I'm surprised to find that you think so simplistically.  Simple black and white answers are normally the realm of either teenagers or those of low intelligence.  You are neither.  I feel just as strongly about my opinions - and the inherent correctness thereof - as you do.  I can, however, recognize the validity (which differs from the correctness) of an opposing viewpoint.   A good example of that principle is St.

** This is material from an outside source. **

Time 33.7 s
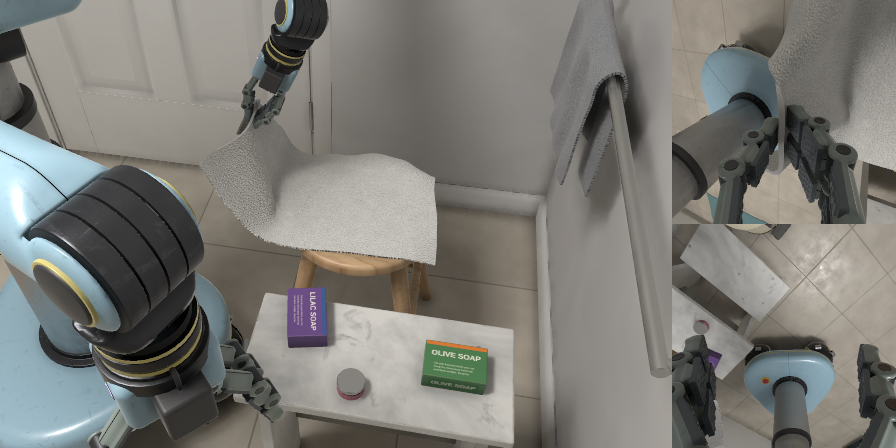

Anshelm's Onotological argument for the existence of God.  Descartes pointed out rather eloquently why the argument is perfectly logical and valid.  That doesn't make it true.  That is because there are equally logical and valid arguments to rebut it.  I happen to believe that there is a God, and that Anshelm's reasoning is brilliant.  Nevertheless, it fails to prove beyond doubt that there is a God - just as the counterarguments fail to prove there is none.  So although I agree with Anshelm's conclusion for other reasons, it is not because of his argument - compelling and appealing as it is.

But such logical exercises are not the point of considering the validity of an opposing viewpoint.  We live in a world where there are at least two - and usually several more opinions on just about anything.  Sometimes differing opinions lead to bad feelings, violence and all-out war.  Yet in many places on many issues people of strongly opposed views can still get along, in spite of strong feelings.   When we minimize those whose opinions we cannot accept as valid, it becomes easier to marginalize the people and that can make it easier to commit atrocities - whether that be Abu Graib, Tiananmen Square, Burma, Darfur or the World Trade Center.  None of the people who practice these atrocities think they are evil.  They think they are fighting for whatever righteous cause they embrace.  You make much of the mindset of America soldiers, and sometimes there is merit in your argument, if not your presentation.  But that mindset is in many ways like your own. 

One last point.  I had a history teacher in my senior year of high school that I couldn't stand.  She was very mean, prejudiced against whites, and frequently incompetent.  But she did one really neat thing.  She forced us to debate issues from both sides.  She made me argue pro-slavery.  I thought she was picking on me and I told her there was no way to argue FOR slavery.  She told me something that stuck with me.  "If you can't understand an opposing viewpoint well enough to argue in favor of it, you don't understand either side of the issue."   Just goes to show that even someone who wasn't particularly smart could be unexpectedly brilliant.  I'll add to that the idea that anyone who says "I just can't understand how a person could think that way" is telling the truth.
Title: Re: interesting e-mail -- like the concept, but not sure of practability
Post by: Amianthus on October 24, 2007, 10:00:46 PM

One last point.  I had a history teacher in my senior year of high school that I couldn't stand.  She was very mean, prejudiced against whites, and frequently incompetent.  But she did one really neat thing.  She forced us to debate issues from both sides.  She made me argue pro-slavery.  I thought she was picking on me and I told her there was no way to argue FOR slavery.  She told me something that stuck with me.  "If you can't understand an opposing viewpoint well enough to argue in favor of it, you don't understand either side of the issue."   Just goes to show that even someone who wasn't particularly smart could be unexpectedly brilliant.  I'll add to that the idea that anyone who says "I just can't understand how a person could think that way" is telling the truth.

Bingo.

I learned to be able to argue any side of an issue in debate. We were told the subject of the debate ahead of time, but which side we were to take was not decided until a coin flip the day of the debate. We had to be able to argue any side on a moments notice.